Secondly, the Biden administration appears ready to attempt an illegal end run around Congress by granting Tehran sanctions relief without allowing the lawmakers to review an agreement, as stipulated by the Iran Nuclear Agreement Review Act, the 2015 law that requires the president to submit such an arrangement to Congress.

Rep. Michael McCaul, R-Texas, chairman of the House Foreign Affairs Committee, wrote a June 15 letter to Biden warning about the need for congressional oversight: “I urge the administration to remember that U.S. law requires that any agreement, arrangement, or understanding with Iran needs to be submitted to Congress pursuant to INARA [the Iran Nuclear Agreement Review Act].”

Iran’s radical regime is not likely to be appeased by the billions of dollars offered by Biden, any more than it was by the ransom offered by the Obama administration when Biden was vice president.

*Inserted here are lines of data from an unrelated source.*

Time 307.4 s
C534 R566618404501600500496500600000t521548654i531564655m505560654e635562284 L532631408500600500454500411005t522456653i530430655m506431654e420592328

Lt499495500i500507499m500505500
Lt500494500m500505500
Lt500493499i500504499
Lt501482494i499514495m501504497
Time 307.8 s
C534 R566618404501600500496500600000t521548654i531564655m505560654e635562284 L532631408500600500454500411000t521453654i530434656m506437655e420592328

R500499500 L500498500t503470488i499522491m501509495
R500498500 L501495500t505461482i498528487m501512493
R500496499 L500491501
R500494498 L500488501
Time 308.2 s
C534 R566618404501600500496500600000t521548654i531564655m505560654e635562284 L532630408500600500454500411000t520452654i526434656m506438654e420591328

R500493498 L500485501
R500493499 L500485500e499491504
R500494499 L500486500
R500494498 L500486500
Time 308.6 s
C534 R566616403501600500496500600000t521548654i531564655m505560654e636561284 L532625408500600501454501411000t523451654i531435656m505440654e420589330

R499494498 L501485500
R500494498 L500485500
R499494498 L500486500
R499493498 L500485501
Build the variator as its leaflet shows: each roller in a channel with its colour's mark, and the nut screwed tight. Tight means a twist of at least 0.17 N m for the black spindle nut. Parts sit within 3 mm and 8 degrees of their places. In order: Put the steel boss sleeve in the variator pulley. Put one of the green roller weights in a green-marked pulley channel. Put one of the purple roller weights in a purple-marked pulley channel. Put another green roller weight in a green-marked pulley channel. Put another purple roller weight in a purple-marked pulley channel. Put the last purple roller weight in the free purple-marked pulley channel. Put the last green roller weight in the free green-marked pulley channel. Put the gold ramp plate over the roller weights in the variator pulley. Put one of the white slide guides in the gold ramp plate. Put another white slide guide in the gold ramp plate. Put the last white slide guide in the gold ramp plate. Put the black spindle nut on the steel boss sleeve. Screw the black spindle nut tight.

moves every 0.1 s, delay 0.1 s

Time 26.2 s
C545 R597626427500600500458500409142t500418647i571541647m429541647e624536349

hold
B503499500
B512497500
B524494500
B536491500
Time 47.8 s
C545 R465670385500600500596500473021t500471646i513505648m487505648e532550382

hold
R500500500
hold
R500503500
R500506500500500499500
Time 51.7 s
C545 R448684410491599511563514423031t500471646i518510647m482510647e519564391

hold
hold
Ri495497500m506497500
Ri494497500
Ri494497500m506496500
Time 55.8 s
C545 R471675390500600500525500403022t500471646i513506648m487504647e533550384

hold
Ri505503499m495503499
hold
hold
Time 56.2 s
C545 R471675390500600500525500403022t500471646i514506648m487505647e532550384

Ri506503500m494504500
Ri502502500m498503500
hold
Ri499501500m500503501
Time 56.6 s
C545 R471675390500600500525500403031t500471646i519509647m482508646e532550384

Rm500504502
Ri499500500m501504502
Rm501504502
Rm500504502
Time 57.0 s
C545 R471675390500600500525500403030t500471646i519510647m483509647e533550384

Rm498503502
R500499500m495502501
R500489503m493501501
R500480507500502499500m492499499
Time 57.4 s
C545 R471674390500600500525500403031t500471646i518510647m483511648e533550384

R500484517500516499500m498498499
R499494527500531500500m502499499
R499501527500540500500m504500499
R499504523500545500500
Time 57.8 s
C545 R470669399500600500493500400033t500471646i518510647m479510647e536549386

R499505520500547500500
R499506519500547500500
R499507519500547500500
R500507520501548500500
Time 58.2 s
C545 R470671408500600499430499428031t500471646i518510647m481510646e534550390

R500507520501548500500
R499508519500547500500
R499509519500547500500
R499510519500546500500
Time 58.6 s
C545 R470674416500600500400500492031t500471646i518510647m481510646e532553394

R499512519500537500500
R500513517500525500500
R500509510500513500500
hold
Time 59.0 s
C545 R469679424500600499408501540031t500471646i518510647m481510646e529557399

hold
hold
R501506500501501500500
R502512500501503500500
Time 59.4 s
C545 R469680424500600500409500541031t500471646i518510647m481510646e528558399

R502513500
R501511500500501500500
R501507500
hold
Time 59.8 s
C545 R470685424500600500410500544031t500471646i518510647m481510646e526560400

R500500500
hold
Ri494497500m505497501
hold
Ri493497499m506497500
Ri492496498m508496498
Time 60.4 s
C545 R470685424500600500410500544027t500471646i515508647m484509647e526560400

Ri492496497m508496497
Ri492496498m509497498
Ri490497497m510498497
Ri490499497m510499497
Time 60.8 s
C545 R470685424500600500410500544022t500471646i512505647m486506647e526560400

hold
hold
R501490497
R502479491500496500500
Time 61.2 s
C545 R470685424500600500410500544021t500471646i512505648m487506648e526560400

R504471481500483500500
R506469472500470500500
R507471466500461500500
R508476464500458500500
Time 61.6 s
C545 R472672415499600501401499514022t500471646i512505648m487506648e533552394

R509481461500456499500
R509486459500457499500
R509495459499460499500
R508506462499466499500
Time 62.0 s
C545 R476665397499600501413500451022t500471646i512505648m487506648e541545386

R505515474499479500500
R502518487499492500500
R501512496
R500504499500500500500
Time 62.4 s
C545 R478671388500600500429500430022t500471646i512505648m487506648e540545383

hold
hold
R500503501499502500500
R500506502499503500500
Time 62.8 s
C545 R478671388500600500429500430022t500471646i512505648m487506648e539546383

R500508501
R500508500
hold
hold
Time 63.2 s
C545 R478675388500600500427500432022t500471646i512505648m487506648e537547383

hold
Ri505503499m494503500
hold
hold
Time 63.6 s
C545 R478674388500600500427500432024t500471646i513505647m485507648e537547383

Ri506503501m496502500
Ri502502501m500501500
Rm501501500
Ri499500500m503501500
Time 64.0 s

In January 2016, when the nuclear deal first was implemented, the Obama administration secured the release of four Americans, in part by releasing seven jailed Iranians and transferring $400 million in cash to Iran. Tehran later seized more hostages.

Although the State Department initially denied that there was any link between the payment and the release of prisoners, a spokesman later admitted that the payments were used as “leverage” to ensure that the Americans would be released.  

If the Biden-era hostage deal is another effort to coax the predatory regime in Tehran into a nuclear agreement through a thinly disguised ransom payment, it would greatly undermine U.S. security interests, encourage more hostage-taking, and expose American citizens to greater risks.

Risky Bet on Restraint

The Biden administration appears to be on the verge of concluding a legally nonbinding agreement in principle with a ruthless regime that has no principles except to maintain itself in power and export its Islamist revolution.

What is emerging from more than two years of negotiations is another bad nuclear deal pursued by a complacent administration succumbing to wishful thinking about appeasing Iran’s implacably hostile dictatorship.

Rather than resulting in an effective resolution to Iran’s nuclear challenge and continued terrorist attacks on U.S. troops, partners, and allies in the region, not to mention increasing activity in the Western Hemisphere, the emerging deal would reward the aggressive regime in Tehran with billions of dollars of sanctions relief that only will embolden it and enable future aggression.

Such appeasement will undermine long-term U.S. national security interests, not advance them. If Biden is determined to go down this path, Congress will need to act to defend the United States.